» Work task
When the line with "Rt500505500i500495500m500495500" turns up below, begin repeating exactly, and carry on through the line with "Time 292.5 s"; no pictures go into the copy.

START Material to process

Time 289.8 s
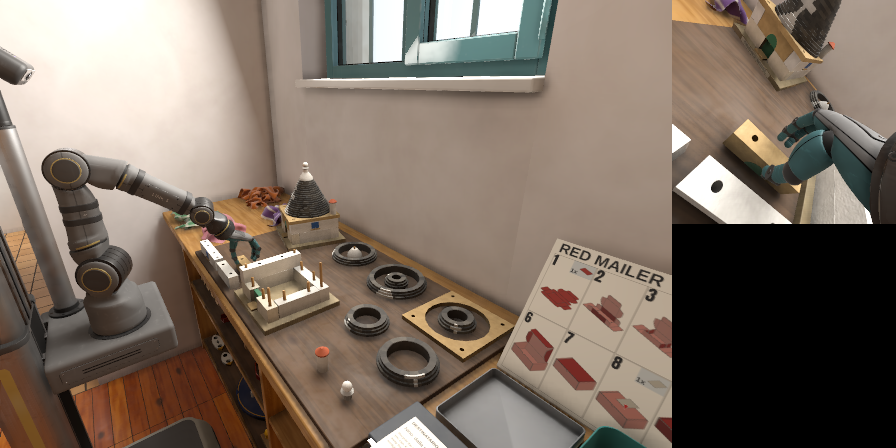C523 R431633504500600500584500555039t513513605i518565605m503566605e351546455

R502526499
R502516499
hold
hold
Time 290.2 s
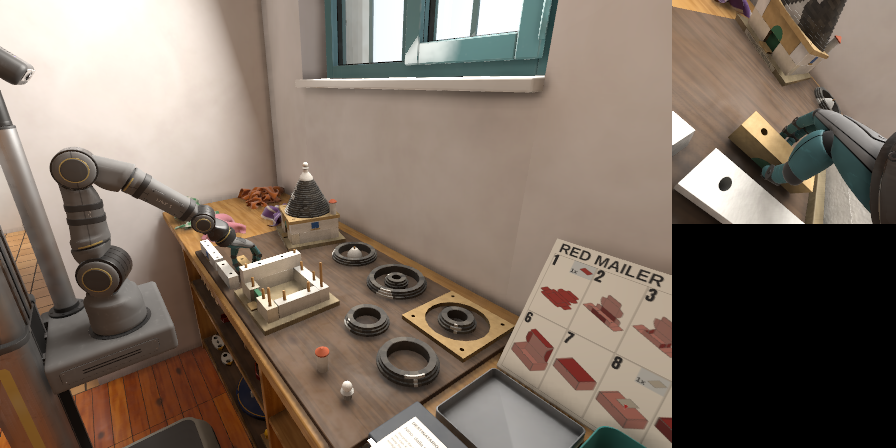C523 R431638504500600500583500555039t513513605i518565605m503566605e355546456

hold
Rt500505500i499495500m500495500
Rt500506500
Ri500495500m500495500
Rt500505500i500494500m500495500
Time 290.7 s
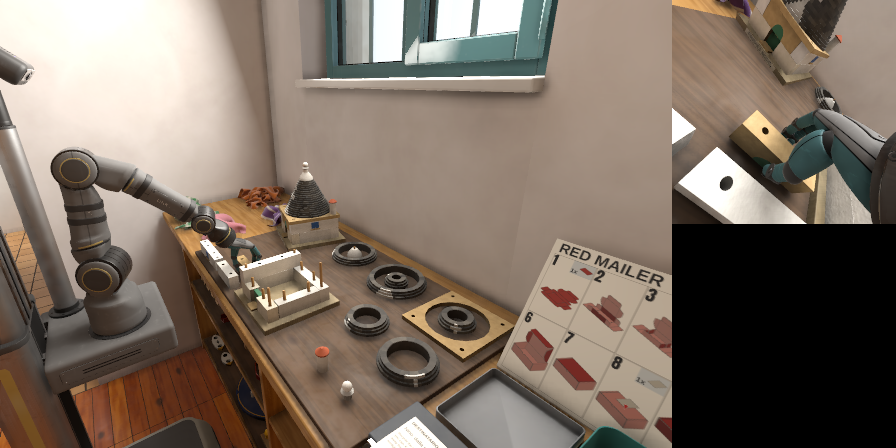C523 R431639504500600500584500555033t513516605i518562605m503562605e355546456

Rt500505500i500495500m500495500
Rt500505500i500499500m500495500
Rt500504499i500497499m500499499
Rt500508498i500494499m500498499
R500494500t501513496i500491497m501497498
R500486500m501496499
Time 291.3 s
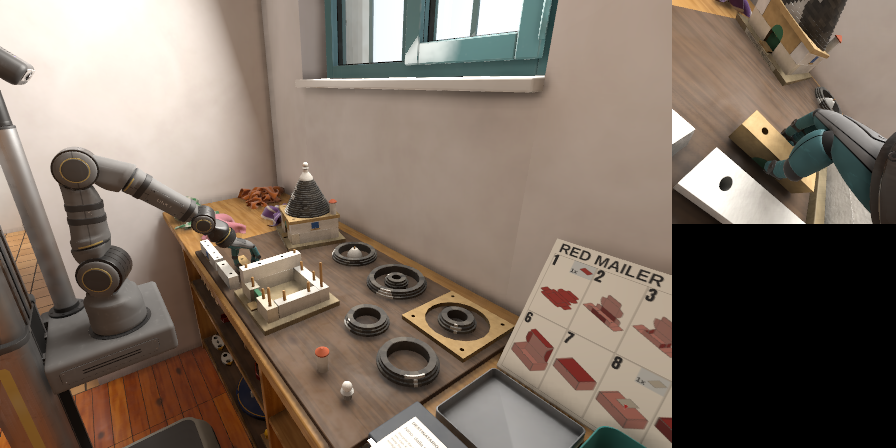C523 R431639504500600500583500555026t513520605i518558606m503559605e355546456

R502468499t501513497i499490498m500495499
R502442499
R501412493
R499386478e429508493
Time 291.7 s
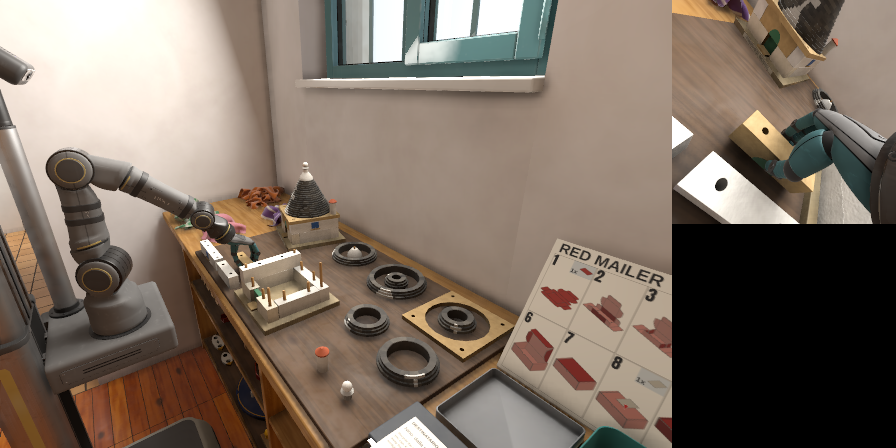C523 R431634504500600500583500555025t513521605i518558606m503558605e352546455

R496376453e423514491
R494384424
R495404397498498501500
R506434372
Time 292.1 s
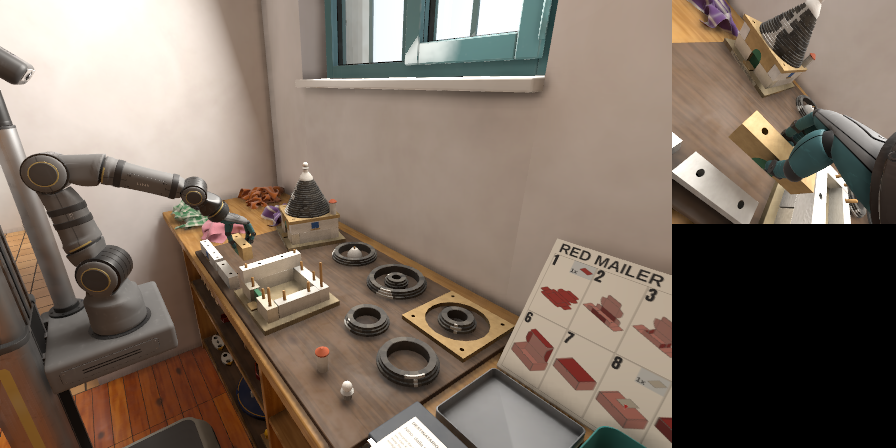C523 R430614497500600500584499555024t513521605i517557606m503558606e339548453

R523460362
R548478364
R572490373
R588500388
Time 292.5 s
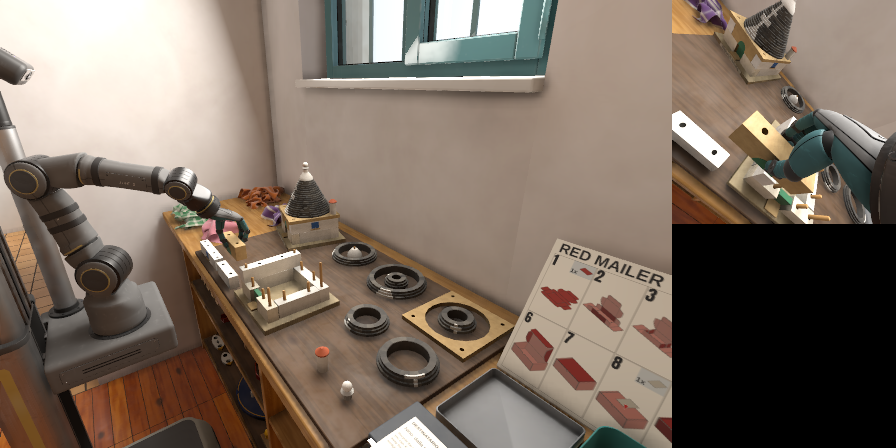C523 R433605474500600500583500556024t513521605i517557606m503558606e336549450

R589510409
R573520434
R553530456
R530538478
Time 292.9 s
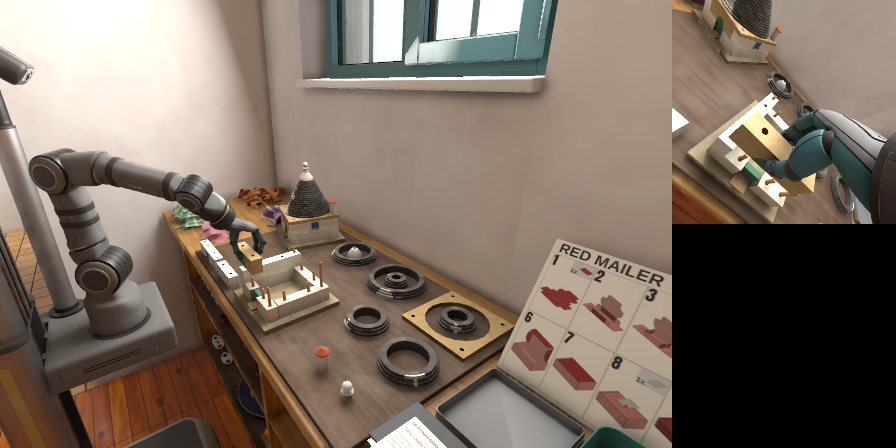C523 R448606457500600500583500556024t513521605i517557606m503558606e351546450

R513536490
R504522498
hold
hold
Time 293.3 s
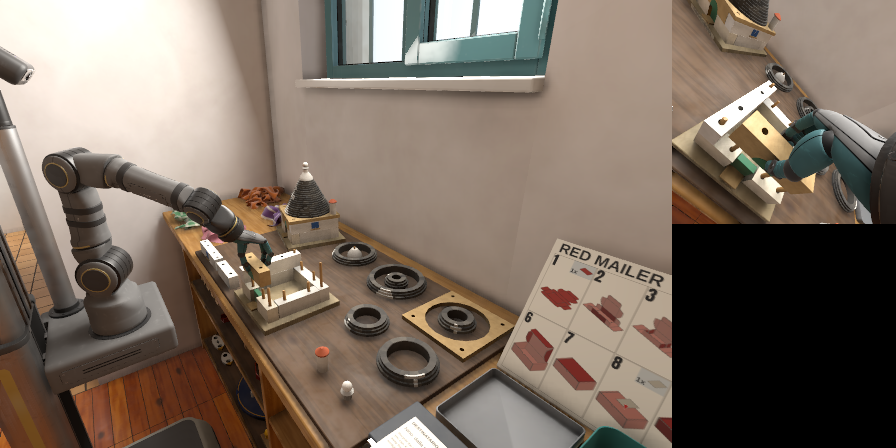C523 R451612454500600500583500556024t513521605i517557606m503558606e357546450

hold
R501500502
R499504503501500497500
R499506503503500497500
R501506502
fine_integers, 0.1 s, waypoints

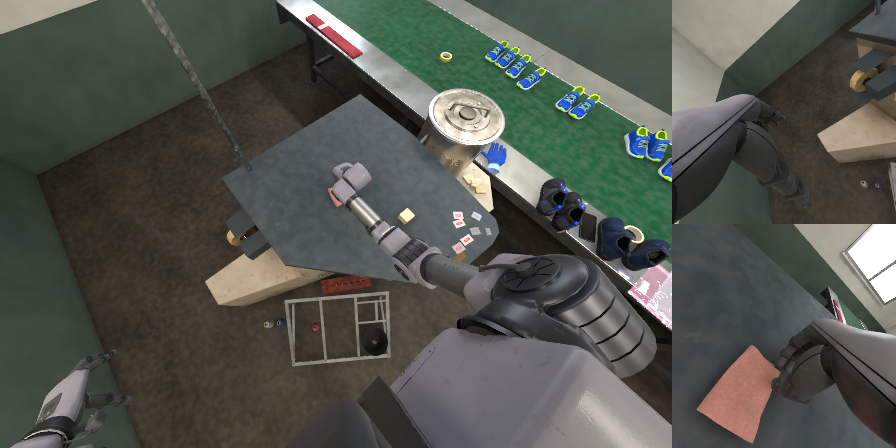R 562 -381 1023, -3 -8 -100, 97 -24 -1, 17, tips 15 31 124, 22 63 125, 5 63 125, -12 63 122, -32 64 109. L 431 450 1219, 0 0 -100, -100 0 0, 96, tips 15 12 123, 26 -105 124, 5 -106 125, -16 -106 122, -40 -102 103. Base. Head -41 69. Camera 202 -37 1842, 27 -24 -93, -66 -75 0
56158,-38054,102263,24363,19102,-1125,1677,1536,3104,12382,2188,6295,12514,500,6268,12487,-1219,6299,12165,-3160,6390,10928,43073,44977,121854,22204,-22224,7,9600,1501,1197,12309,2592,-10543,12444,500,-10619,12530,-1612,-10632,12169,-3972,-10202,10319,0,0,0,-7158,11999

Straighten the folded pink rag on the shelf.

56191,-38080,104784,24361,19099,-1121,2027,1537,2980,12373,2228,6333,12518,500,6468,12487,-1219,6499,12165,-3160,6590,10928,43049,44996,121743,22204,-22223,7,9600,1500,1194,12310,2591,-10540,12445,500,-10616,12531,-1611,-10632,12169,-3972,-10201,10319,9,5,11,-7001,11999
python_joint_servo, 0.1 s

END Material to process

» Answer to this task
Rt500505500i500495500m500495500
Rt500505500i500499500m500495500
Rt500504499i500497499m500499499
Rt500508498i500494499m500498499
R500494500t501513496i500491497m501497498
R500486500m501496499
Time 291.3 s
C523 R431639504500600500583500555026t513520605i518558606m503559605e355546456

R502468499t501513497i499490498m500495499
R502442499
R501412493
R499386478e429508493
Time 291.7 s
C523 R431634504500600500583500555025t513521605i518558606m503558605e352546455

R496376453e423514491
R494384424
R495404397498498501500
R506434372
Time 292.1 s
C523 R430614497500600500584499555024t513521605i517557606m503558606e339548453

R523460362
R548478364
R572490373
R588500388
Time 292.5 s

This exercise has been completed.